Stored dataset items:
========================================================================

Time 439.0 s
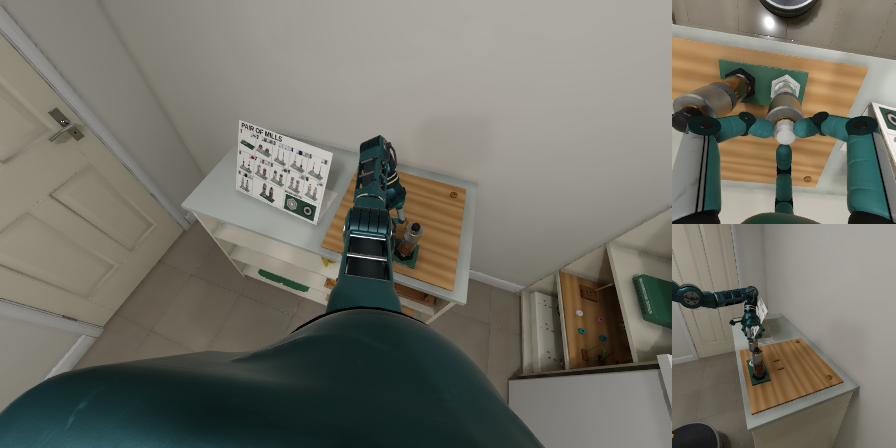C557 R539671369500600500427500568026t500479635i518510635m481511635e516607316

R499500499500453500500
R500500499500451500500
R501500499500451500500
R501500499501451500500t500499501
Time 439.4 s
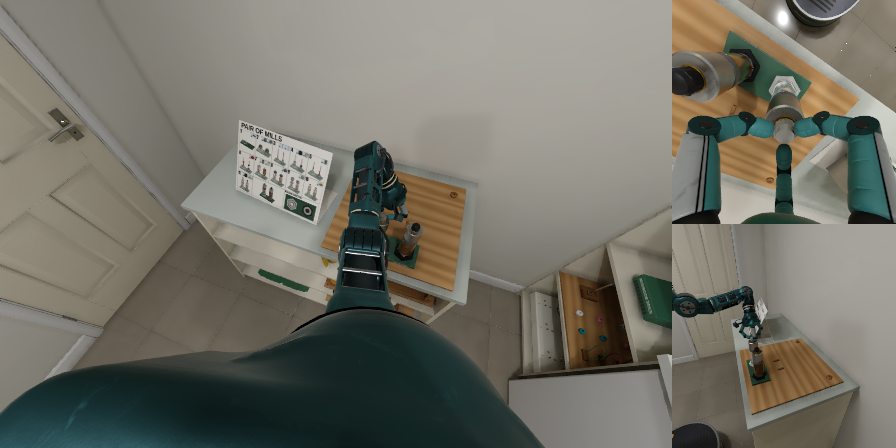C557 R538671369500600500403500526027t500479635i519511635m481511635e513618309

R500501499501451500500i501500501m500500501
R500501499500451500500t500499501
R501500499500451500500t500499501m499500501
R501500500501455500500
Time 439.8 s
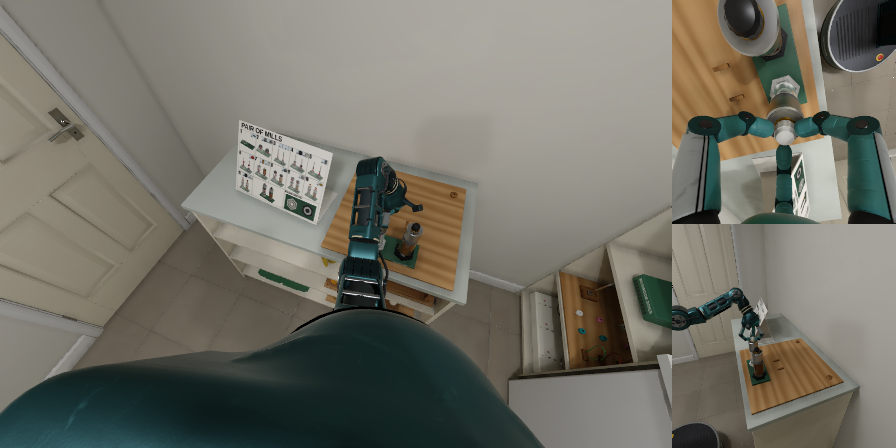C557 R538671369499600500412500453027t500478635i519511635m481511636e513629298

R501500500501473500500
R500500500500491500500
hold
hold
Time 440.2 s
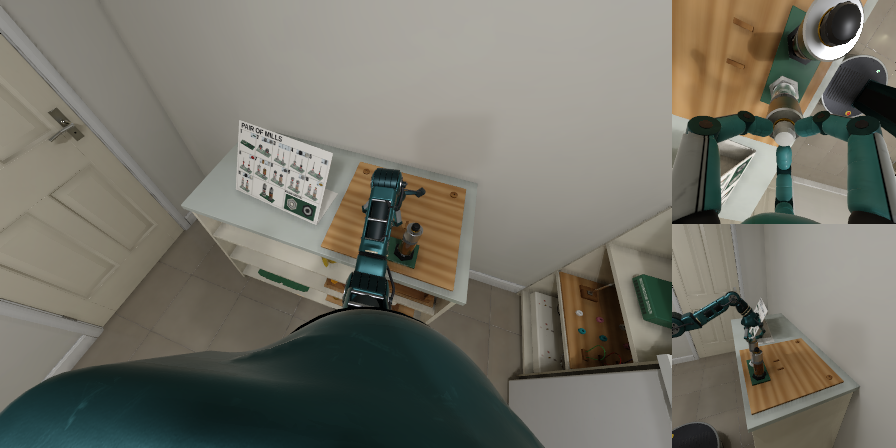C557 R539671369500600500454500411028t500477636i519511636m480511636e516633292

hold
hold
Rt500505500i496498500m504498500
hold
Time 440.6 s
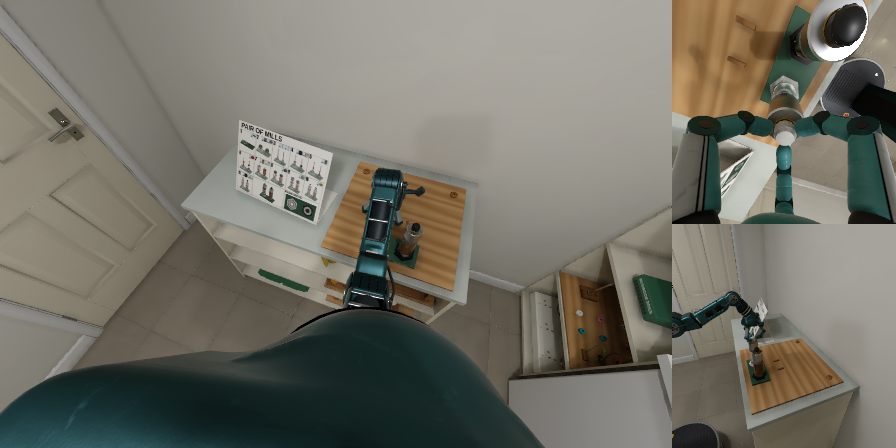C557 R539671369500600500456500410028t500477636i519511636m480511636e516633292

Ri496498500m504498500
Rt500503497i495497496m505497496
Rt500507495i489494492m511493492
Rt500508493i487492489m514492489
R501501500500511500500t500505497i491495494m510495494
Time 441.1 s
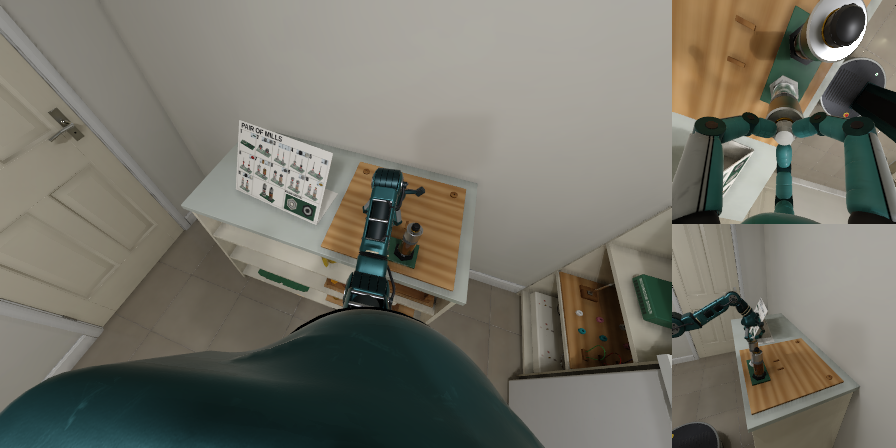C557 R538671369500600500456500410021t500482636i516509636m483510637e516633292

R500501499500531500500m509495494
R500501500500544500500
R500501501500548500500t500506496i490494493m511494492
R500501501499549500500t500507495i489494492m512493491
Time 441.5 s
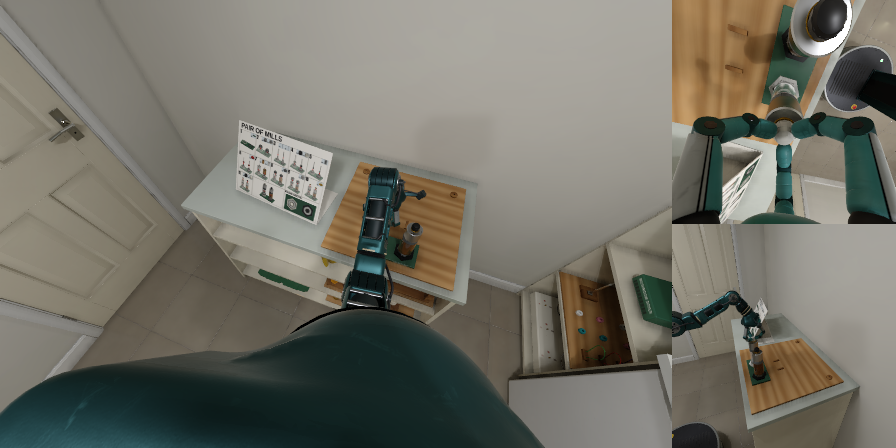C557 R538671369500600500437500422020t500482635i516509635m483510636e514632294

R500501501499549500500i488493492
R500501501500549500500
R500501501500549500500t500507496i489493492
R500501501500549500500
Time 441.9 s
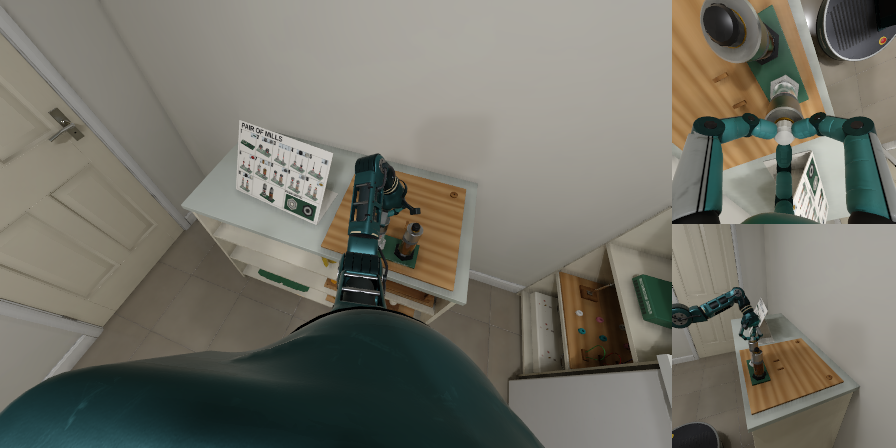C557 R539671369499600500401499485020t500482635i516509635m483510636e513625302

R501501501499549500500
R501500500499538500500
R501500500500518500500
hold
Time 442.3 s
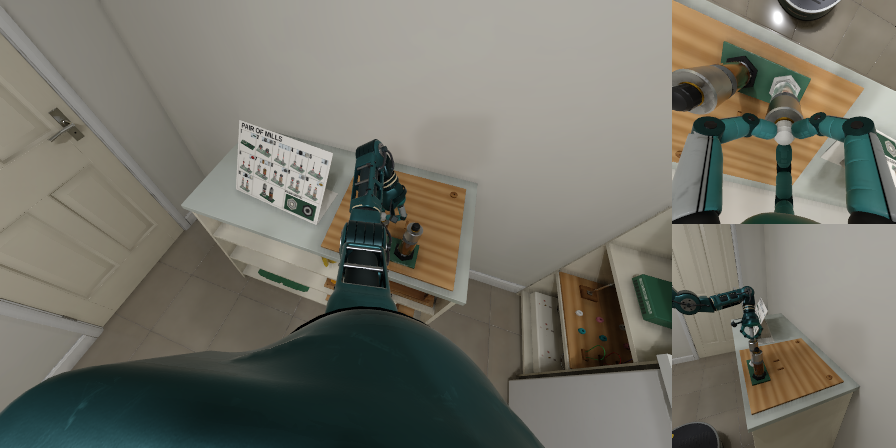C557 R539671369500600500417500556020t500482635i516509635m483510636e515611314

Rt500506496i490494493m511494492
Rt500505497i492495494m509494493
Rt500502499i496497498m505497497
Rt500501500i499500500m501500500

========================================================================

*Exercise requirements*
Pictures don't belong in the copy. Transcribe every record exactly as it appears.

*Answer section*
Time 439.0 s
C557 R539671369500600500427500568026t500479635i518510635m481511635e516607316

R499500499500453500500
R500500499500451500500
R501500499500451500500
R501500499501451500500t500499501
Time 439.4 s
C557 R538671369500600500403500526027t500479635i519511635m481511635e513618309

R500501499501451500500i501500501m500500501
R500501499500451500500t500499501
R501500499500451500500t500499501m499500501
R501500500501455500500
Time 439.8 s
C557 R538671369499600500412500453027t500478635i519511635m481511636e513629298

R501500500501473500500
R500500500500491500500
hold
hold
Time 440.2 s
C557 R539671369500600500454500411028t500477636i519511636m480511636e516633292

hold
hold
Rt500505500i496498500m504498500
hold
Time 440.6 s
C557 R539671369500600500456500410028t500477636i519511636m480511636e516633292

Ri496498500m504498500
Rt500503497i495497496m505497496
Rt500507495i489494492m511493492
Rt500508493i487492489m514492489
R501501500500511500500t500505497i491495494m510495494
Time 441.1 s
C557 R538671369500600500456500410021t500482636i516509636m483510637e516633292

R500501499500531500500m509495494
R500501500500544500500
R500501501500548500500t500506496i490494493m511494492
R500501501499549500500t500507495i489494492m512493491
Time 441.5 s
C557 R538671369500600500437500422020t500482635i516509635m483510636e514632294

R500501501499549500500i488493492
R500501501500549500500
R500501501500549500500t500507496i489493492
R500501501500549500500
Time 441.9 s
C557 R539671369499600500401499485020t500482635i516509635m483510636e513625302

R501501501499549500500
R501500500499538500500
R501500500500518500500
hold
Time 442.3 s
C557 R539671369500600500417500556020t500482635i516509635m483510636e515611314

Rt500506496i490494493m511494492
Rt500505497i492495494m509494493
Rt500502499i496497498m505497497
Rt500501500i499500500m501500500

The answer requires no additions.